I've read from several sources that for those who could be classified as obese according to bodyfat (>25% in men, >31% in women) a good starting point would be ~13kcal/lb of LBM. For your buddy, this could be anywhere from 2,200-2,800kcal.  Your friend is also likely not tracking accurately, as others have suggested - liquid calories (eg. sugar in tea/coffee, milk, pop, etc) are especially easy to forget about.
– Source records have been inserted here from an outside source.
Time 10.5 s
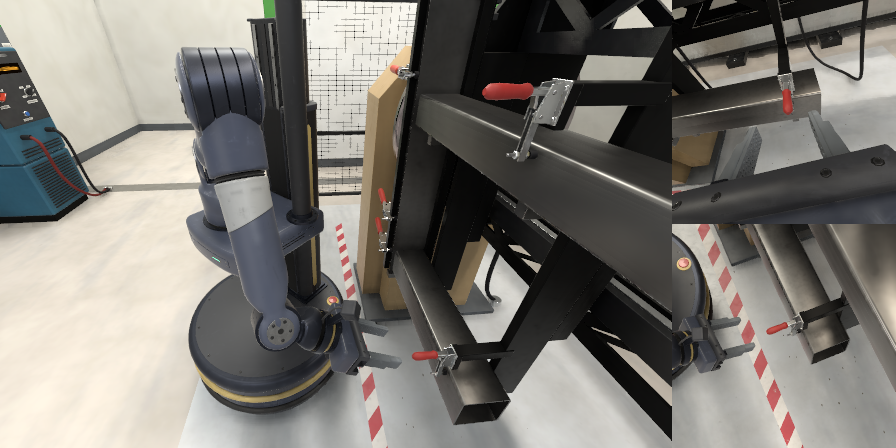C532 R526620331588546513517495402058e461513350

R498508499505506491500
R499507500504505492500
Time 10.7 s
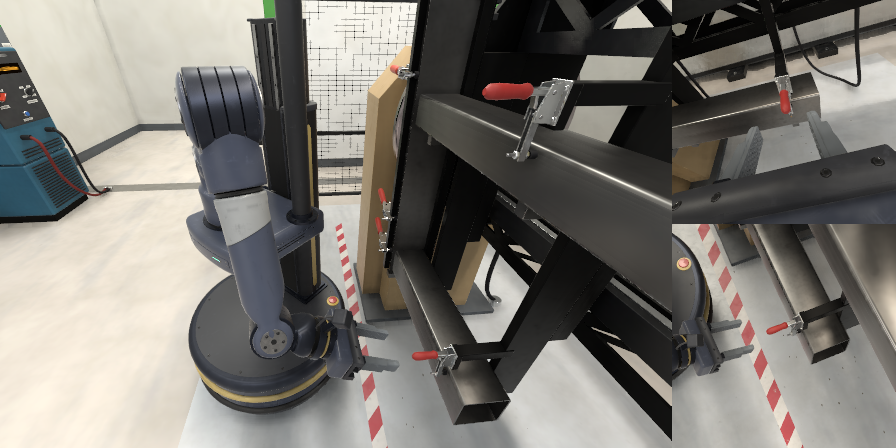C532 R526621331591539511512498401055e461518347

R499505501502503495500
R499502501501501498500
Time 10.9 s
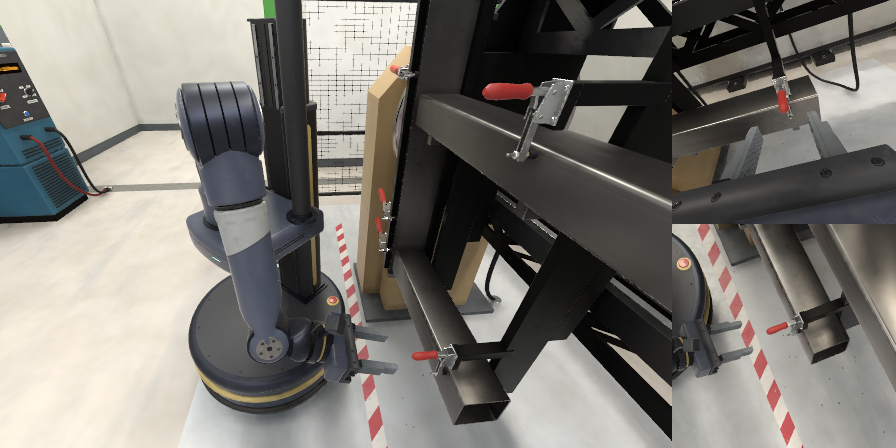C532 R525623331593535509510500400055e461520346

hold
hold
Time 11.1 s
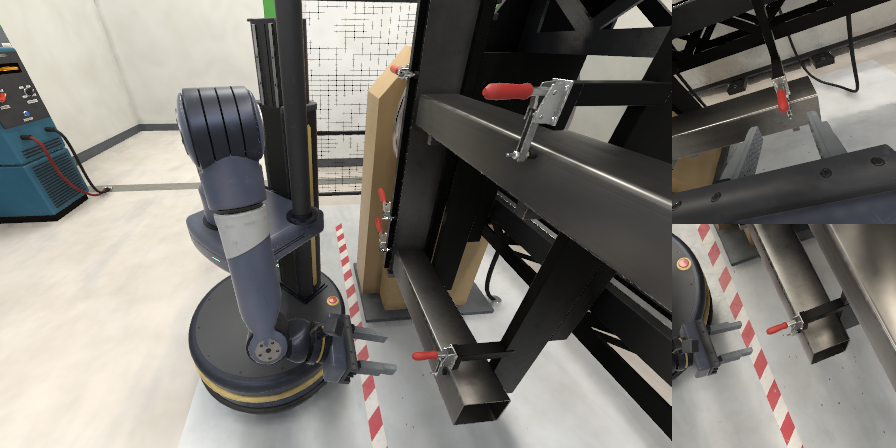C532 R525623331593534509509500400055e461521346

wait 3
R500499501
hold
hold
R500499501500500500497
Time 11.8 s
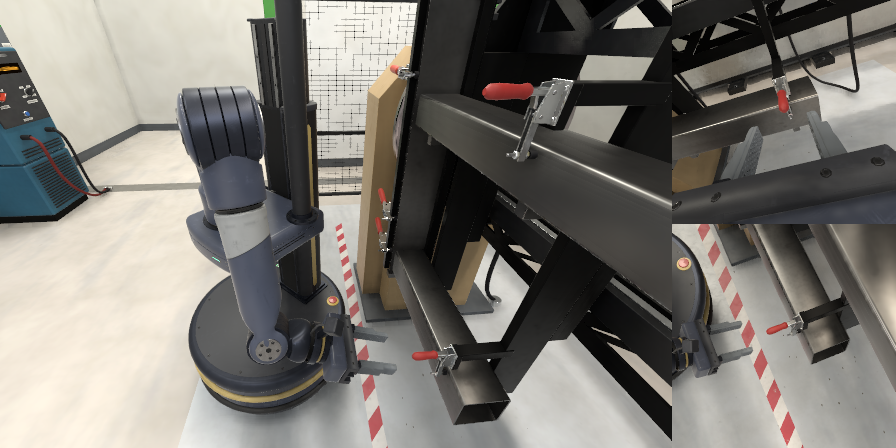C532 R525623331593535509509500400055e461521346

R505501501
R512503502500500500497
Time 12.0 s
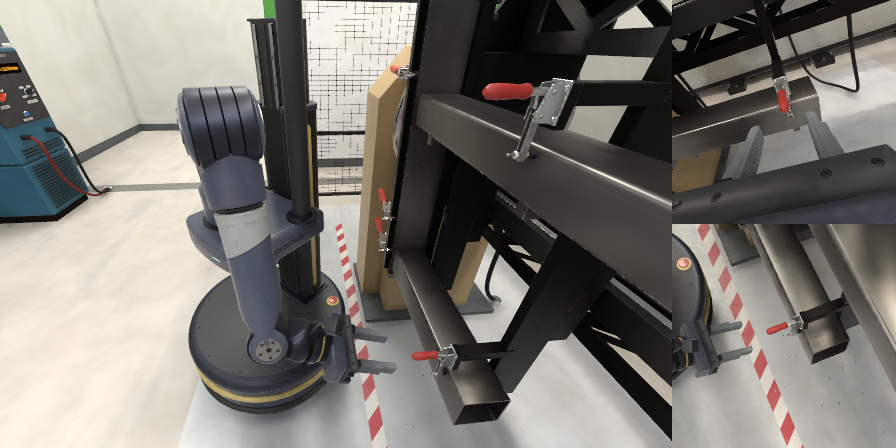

And a surplus 200-300kcal/day would be enough to completely stall/prevent fat loss; a lb/week of fat loss with his current activity should only need to be 300-500kcal/day below maintenance (which could very well be that wiggle room between 2,700-3,000kcal/day).

 

But, there is also a chance that he really only does burn that much in a day. Other factors could include a reduction in NEPA and/or NEAT, which would negate the 4hrs of lifting he's doing (a few hours of working out doesn't offset being sedentary the rest of the week), not working out as hard as he should during lifting sessions, lack of sleep & recovery, choosing poor quality foods, etc. Frankly, he's best off focusing on protein intake (1g of protein/lb of bodyweight; improves fat loss and conserves muscle), sticking with his lifting, and maybe adding 30-60min of walking everyday. Beyond that, he'll need to figure out what works for him. Experimentation is king. :)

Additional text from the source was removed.